West Ham are the team in possession on 39 points, but two of the chasers are trusted more them at 4.67/2 after they invited the field back into contention when offered an opportunity to pull clear. The Irons had five points of space after beating Aston Villa and would have gone seven ahead if they won away to Southampton on Saturday teatime, yet instead the defeat trimmed the gap to a measly two.
The Saints were the ones marching into that distance on 37 points and they are the club with all the momentum following five straight clean sheets since Fraser Forster and Cedric Soares regained fitness in a run which has yielded 13 points. Even more impressively, the last three games of that sequence came against top-six occupants Man United (1-0), Arsenal (0-0) and West Ham (1-0).
It means that in addition to being in their finest form of the campaign, they only have three of the elite left to face, so the fixture list is on their side too.

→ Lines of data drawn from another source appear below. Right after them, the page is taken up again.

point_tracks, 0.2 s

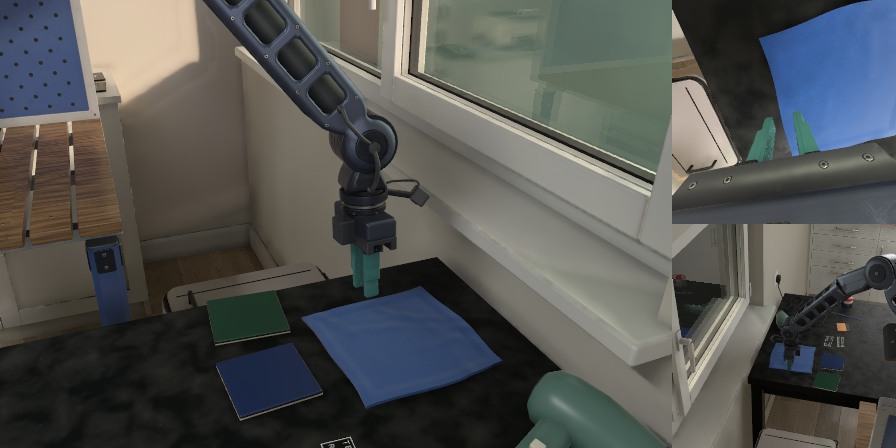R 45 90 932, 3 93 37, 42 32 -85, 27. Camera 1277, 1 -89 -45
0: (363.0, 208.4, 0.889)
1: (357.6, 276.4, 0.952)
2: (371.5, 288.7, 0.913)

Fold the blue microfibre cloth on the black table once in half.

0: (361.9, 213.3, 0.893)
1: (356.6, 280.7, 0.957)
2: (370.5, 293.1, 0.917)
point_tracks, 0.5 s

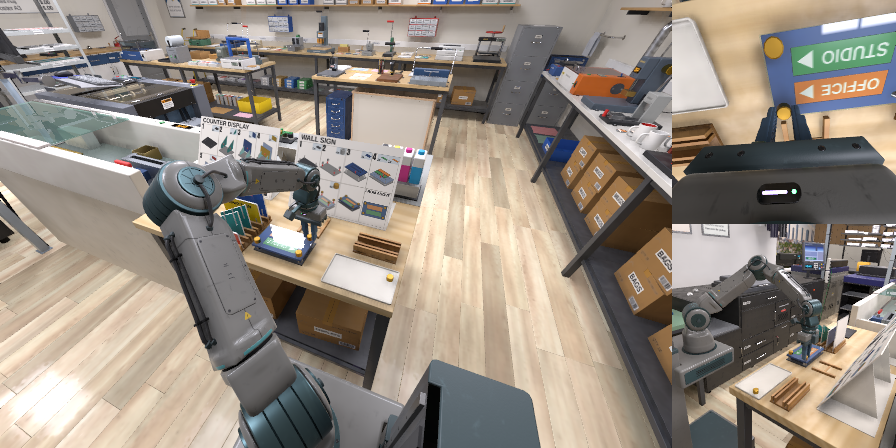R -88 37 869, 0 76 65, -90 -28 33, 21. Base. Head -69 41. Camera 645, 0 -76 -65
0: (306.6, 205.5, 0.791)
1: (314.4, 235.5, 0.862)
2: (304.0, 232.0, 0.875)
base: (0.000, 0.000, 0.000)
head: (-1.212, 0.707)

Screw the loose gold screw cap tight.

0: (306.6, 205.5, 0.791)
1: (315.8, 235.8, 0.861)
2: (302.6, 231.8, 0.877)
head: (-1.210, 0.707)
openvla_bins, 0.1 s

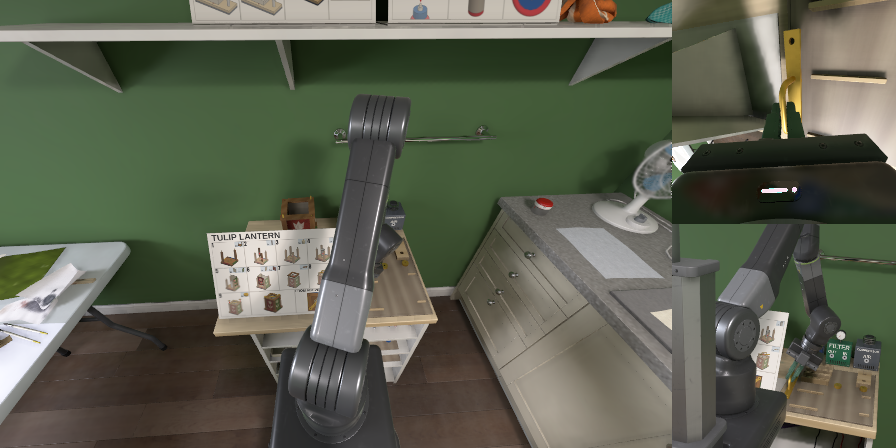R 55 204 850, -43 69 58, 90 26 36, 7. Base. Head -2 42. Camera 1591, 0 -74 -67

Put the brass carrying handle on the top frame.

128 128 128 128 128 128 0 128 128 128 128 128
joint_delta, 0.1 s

The odds aren't though, with Ronald Koeman's men shorter than West Ham but not considered frontrunners at 4.47/2.
Who are fancied most? Not eighth-placed Everton, who moved onto 35 points, four adrift of West Ham, with a magnificent 3-0 victory at Stoke. They are 4.77/2.

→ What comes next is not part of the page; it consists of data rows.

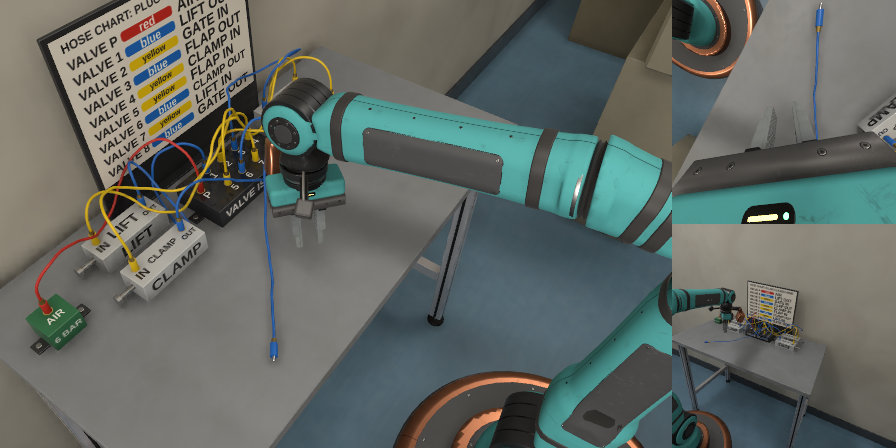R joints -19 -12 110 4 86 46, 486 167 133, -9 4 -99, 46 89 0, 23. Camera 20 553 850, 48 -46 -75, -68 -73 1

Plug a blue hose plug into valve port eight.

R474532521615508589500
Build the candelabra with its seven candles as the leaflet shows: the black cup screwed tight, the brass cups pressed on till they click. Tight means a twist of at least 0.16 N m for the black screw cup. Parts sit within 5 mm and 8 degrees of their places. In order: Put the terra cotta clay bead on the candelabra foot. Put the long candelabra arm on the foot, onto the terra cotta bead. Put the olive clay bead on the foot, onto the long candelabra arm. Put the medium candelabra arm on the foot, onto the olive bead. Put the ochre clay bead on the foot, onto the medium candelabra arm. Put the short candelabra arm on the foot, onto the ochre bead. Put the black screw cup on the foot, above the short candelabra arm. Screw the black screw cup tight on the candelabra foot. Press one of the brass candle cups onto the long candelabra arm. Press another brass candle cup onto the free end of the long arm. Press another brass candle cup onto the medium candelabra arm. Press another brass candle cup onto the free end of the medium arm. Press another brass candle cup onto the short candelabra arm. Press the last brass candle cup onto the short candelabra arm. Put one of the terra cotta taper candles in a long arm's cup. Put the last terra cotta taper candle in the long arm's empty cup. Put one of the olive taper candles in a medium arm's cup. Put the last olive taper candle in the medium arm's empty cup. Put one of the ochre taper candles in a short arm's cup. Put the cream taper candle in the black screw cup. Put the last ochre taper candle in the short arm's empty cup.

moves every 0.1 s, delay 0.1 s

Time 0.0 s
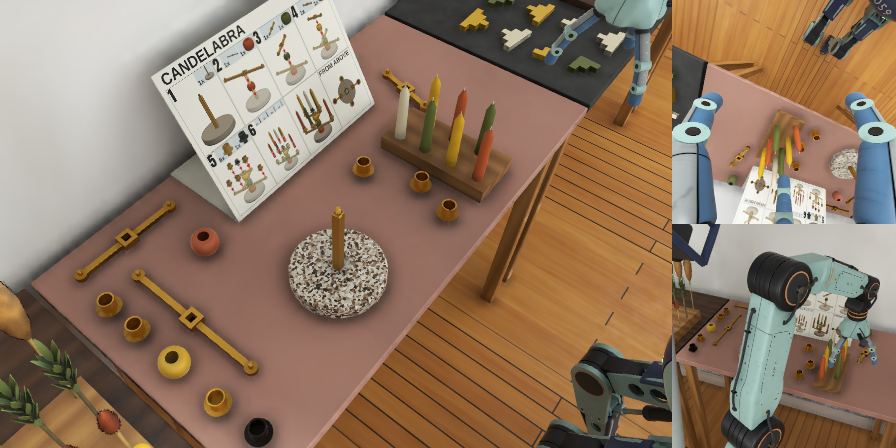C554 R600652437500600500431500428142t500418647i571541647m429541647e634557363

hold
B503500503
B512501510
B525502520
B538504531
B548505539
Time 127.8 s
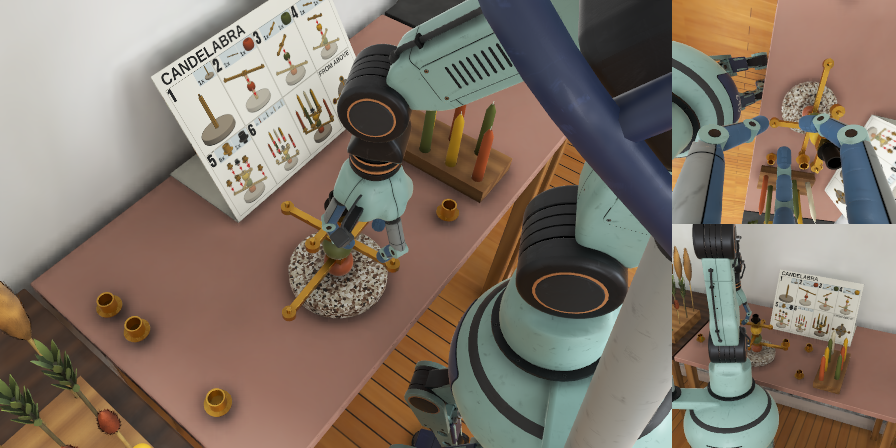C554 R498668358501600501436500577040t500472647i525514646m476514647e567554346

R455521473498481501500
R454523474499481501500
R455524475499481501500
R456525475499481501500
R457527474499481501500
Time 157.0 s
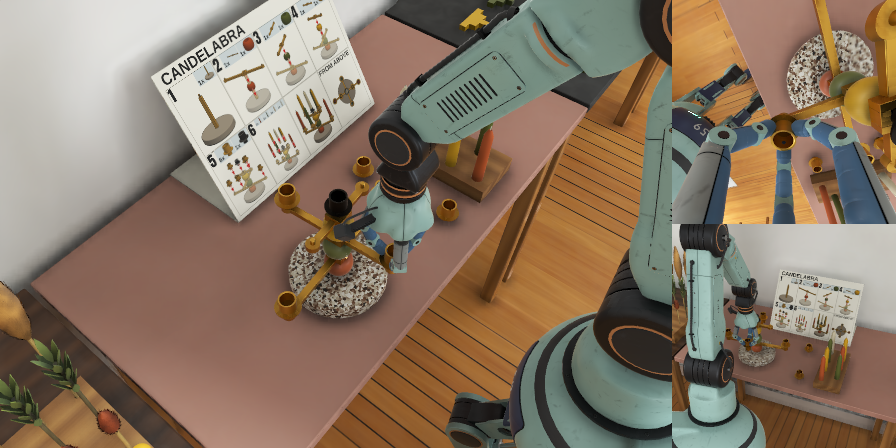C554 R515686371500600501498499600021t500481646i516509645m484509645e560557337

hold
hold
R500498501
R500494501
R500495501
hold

When the Toffees are good, they really are quite special, which is why they have outscored everyone bar Leicester and Man City and have the best goal difference beyond the top four, yet consistency is a huge issue. The Britannia Stadium win was their first against a non-bottom-three side since mid-September.

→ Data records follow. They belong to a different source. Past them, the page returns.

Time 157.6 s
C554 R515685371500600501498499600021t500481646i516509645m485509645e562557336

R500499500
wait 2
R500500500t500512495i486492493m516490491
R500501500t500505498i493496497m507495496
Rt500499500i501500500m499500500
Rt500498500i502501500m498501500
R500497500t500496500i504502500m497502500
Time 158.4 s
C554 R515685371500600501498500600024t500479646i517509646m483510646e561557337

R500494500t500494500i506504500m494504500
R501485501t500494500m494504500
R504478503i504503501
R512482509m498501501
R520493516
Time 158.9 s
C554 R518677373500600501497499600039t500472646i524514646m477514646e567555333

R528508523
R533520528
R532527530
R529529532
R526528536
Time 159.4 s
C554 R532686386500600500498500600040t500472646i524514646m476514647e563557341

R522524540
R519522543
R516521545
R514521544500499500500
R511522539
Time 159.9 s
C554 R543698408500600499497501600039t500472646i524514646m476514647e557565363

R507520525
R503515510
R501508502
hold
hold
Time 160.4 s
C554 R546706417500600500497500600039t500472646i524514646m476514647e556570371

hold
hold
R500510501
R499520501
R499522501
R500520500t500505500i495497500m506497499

Instead, it is Liverpool, also on 35 points, inspiring the most faith in their top-six credentials, despite competing on three other fronts and suffering another Premier League setback when surrendering a 2-0 lead at home to struggling Sunderland, who had lost their six other trips to top-half clubs.
The Reds have triumphed once in six league matches, when they rallied from 3-1 down at Norwich, prevailing six times in 17 contests in total under Jurgen Klopp, so appear a touch overrated at 2.68/5.
Chelsea are the only other single-digit hopefuls at 6.05/1, with their post-Jose Mourinho run of nine top-flight outings without a defeat encouraging faint belief that they can close down a nine-point deficit.